Are “malloc(sizeof(struct a *))” and “malloc(sizeof(struct a))” the same?

There seems to be a fundamental misunderstanding.

malloc(sizeof(struct a) * n) allocates n number of type struct a elements.

No, that’s just what one usually does use it as after such a call. malloc(size) allocates a memory region of size bytes. What you do with that region is entirely up to you. The only thing that matters is that you don’t overstep the limits of the allocated memory. Assuming 4 byte float and int and 8 byte double, after a successful malloc(100*sizeof(float));, you can use the first 120 of the 400 bytes as an array of 15 doubles, the next 120 as an array of 30 floats, then place an array of 20 chars right behind that and fill up the remaining 140 bytes with 35 ints if you wish. That’s perfectly harmless defined behaviour.

malloc returns a void*, which can be implicitly cast to a pointer of any type, so

some_type **array = malloc(100 * sizeof(data *)); // intentionally unrelated types

is perfectly fine, it might just not be the amount of memory you wanted. In this case it very likely is, because pointers tend to have the same size regardless of what they’re pointing to.

More likely to give you the wrong amount of memory is

data *array = malloc(n * sizeof(data*));

as you had it. If you use the allocated piece of memory as an array of n elements of type data, there are three possibilities

  1. sizeof(data) < sizeof(data*). Then your only problem is that you’re wasting some space.
  2. sizeof(data) == sizeof(data*). Everything’s fine, no space wasted, as if you had no typo at all.
  3. sizeof(data) > sizeof(data*). Then you’ll access memory you shouldn’t have accessed when touching later array elements, which is undefined behaviour. Depending on various things, that could consistently work as if your code was correct, immediately crash with a segfault or anything in between (technically it could behave in a manner that cannot meaningfully be placed between those two, but that would be unusual).
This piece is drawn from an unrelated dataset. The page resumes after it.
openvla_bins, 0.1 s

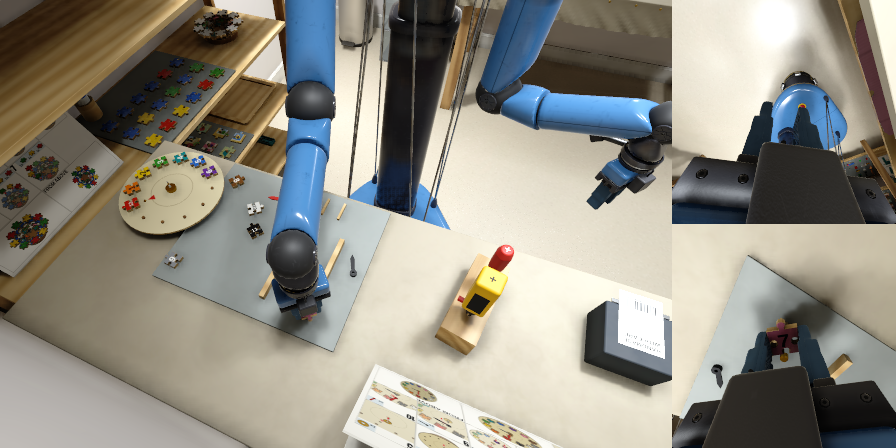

If you intentionally do that, knowing point 1. or 2. applies, it’s bad practice, but not an error. If you do it unintentionally, it is an error regardless of which point applies, harmless but hard to find while 1. or 2. applies, harmful but normally easier to detect in case of 3.

In your examples. data was 4 resp. 8 bytes (probably), which on a 64-bit system puts them into 1. resp. 2. with high probability, on a 32-bit system into 2 resp. 3.